Dordogne, Isère… Ces 6 cours d’eau qui partent d’une station de ski

On connaît leurs gorges, leurs vallées, leurs barrages. Mais savez-vous vraiment d’où partent les rivières ?

Certaines, parmi les plus emblématiques de France, prennent tout simplement naissance sous les pieds des skieurs. Isère, Durance, Doubs, Ardèche ou Arve : toutes jaillissent dans des communes de montagne qui accueillent aujourd’hui des stations de ski. Une origine discrète, mais bien réelle.

L’Isère depuis… Val-d’Isère

Ce n’est pas un hasard si Val-d’Isère porte ce nom : la rivière Isère prend sa source au Pont Saint-Charles, à 2 770 mètres d’altitude, dans un vallon dominé par les cimes de la Vanoise. À quelques minutes des premières remontées mécaniques, un petit torrent glaciaire entame sa longue descente vers le Rhône, via la Tarentaise et Grenoble. Le site est accessible par la route du col de l’Iseran, tout près de la frontière savoyarde avec la Haute-Maurienne.

Dordogne : deux torrents pour une rivière, au Mont-Dore

Il suffit d’écouter le nom de la station pour deviner ce qui s’y passe : Mont-Dore.

Sur les pentes du puy de Sancy, la rivière Dordogne prend forme à partir de deux torrents : la Dore et la Dogne, qui coulent à flanc de montagne. Leur confluence, à 1 370 m d’altitude, marque officiellement le départ de la Dordogne.

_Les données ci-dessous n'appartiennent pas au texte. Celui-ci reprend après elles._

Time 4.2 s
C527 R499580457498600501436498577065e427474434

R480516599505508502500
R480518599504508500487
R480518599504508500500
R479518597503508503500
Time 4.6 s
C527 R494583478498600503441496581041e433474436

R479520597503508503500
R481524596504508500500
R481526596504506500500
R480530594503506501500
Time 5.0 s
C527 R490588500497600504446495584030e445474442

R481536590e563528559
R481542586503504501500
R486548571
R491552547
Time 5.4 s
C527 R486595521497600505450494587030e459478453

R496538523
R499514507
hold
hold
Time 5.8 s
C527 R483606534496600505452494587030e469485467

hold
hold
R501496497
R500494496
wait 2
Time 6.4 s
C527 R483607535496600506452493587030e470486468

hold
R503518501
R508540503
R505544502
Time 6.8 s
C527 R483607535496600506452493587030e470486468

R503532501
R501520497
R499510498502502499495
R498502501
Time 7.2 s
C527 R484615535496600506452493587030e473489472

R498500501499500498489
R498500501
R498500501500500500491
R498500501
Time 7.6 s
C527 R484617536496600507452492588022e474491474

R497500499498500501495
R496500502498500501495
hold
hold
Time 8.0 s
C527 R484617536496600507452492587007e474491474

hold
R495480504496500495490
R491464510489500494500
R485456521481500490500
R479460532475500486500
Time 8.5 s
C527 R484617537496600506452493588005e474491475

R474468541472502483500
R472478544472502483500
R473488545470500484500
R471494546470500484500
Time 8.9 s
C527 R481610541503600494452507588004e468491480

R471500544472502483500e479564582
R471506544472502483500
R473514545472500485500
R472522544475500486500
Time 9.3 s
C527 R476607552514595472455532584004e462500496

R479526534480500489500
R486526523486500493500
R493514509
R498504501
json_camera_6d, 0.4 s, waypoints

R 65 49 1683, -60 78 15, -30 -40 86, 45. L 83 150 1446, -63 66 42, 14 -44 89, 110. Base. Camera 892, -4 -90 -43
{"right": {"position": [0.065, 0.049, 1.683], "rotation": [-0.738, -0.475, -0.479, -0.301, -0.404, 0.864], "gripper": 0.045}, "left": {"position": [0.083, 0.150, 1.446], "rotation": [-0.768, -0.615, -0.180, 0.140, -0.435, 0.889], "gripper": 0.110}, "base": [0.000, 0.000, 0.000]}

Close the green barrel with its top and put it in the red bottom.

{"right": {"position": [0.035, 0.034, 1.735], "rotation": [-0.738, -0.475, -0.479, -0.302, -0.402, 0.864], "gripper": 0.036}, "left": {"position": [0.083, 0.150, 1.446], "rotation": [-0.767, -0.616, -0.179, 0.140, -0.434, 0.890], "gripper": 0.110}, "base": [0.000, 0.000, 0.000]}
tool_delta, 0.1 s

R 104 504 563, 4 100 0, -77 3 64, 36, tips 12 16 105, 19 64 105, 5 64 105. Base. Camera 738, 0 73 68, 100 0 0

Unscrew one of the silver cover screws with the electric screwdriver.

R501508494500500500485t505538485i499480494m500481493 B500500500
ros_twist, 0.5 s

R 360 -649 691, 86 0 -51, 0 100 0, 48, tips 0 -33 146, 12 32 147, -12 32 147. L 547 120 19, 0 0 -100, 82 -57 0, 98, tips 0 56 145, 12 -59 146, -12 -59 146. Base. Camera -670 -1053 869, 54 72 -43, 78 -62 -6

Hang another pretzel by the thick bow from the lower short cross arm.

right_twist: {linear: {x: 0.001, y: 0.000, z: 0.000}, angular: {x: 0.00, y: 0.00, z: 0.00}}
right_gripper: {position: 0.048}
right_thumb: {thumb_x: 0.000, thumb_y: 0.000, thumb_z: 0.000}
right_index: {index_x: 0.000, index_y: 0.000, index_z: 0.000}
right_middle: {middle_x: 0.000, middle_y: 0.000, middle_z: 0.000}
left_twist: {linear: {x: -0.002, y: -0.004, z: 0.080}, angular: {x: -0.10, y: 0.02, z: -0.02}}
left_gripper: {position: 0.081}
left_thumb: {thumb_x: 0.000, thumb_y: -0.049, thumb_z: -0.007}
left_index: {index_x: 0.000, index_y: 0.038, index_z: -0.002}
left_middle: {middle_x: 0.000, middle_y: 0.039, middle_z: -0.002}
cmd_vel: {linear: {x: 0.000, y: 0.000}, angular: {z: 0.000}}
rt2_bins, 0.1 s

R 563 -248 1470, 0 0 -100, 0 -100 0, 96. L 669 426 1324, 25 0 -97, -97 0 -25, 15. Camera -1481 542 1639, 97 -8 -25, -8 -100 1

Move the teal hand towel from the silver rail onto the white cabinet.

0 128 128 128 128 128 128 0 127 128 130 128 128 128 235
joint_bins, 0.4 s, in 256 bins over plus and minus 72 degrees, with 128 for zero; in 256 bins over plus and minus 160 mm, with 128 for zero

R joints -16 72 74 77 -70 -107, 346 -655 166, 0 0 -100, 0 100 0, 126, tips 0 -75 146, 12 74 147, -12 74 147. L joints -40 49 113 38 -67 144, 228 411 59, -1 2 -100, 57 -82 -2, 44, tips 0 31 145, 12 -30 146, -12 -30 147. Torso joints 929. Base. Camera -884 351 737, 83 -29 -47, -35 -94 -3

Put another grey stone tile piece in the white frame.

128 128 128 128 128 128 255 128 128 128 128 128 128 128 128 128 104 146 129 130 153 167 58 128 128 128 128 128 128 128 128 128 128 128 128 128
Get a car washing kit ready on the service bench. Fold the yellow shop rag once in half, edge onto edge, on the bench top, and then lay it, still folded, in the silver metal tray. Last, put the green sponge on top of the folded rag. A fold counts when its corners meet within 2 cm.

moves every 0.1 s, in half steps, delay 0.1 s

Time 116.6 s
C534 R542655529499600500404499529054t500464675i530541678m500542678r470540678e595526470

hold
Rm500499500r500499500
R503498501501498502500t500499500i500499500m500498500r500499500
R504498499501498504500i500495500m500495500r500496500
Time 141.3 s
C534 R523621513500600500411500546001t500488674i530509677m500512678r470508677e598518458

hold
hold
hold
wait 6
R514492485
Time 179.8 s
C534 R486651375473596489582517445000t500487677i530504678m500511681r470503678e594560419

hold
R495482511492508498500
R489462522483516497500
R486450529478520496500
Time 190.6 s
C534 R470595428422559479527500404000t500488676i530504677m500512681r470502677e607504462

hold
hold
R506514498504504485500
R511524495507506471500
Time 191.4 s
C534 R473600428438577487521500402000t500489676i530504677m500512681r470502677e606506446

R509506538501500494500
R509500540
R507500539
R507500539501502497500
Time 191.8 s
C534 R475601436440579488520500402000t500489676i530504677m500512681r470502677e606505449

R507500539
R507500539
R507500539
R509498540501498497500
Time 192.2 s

Le tout se passe sur le territoire de Mont-Dore, une emblématique station de ski du Massif central adossée au versant nord du Sancy. Là-haut, sous les remontées mécaniques, l’eau commence discrètement son voyage vers l’Atlantique.

Station du Mont-Dore
Station du Mont-Dore

La Durance dans les alpages de… Montgenèvre

Peu de vacanciers le savent, mais la Durance prend sa source à deux pas des pistes de Montgenèvre, au lieu-dit la Doire, vers 2 300 mètres d’altitude. Dans un alpage à marmottes situé sous le col du même nom, la rivière provençale naît dans un décor très haut-alpin.

Ensuite, elle file vers Briançon, marque un coude à Embrun, longe les massifs du Queyras et des Monges, puis se jette dans le Rhône. Une longue traversée qui commence dans une station des Hautes-Alpes.

Le Doubs dans une station du Jura : Mouthe

À 945 mètres d’altitude, dans une combe boisée typique du Haut-Doubs, la source du Doubs surgit d’une cavité karstique. L’hiver, la vasque est gelée. L’été, un filet d’eau translucide s’en échappe.

Tout autour, on chausse les skis sur les pistes familiales de Mouthe, station nordique à l’écart des foules. Le Doubs coule ensuite vers Pontarlier, franchit le saut du Doubs, passe à Besançon et rejoint la Saône. Une rivière tranquille, née dans le froid jurassien.

Arve : la rivière de Chamonix vient du col de Balme

La vallée de Chamonix doit son modelé à la rivière Arve, qui la traverse de part en part. Mais celle-ci ne naît pas en ville : elle jaillit au col de Balme, à 2 200 mètres d’altitude, à la frontière avec la Suisse. Côté français, c’est bien sur le territoire de Chamonix-Mont-Blanc qu’elle entame son cours. Le domaine skiable s’étend tout autour. Au fil de sa descente, l’Arve grossit avec les eaux de glacier, traverse Sallanches, Bonneville, Annemasse, puis se jette dans le Rhône à Genève.

Ardèche : la source méconnue de la Chavade

L’Ardèche, que l’on associe plus volontiers à ses gorges spectaculaires, naît pourtant bien loin de la chaleur estivale. À 1 467 mètres d’altitude, sur la commune d’Astet, la rivière émerge dans une clairière forestière surplombée par le col de la Chavade. Là se trouve aussi la station nordique de La Chavade-Bel Air, idéale pour découvrir la montagne ardéchoise sous la neige. Du ski de fond aux balades en raquettes, on glisse littéralement à la source.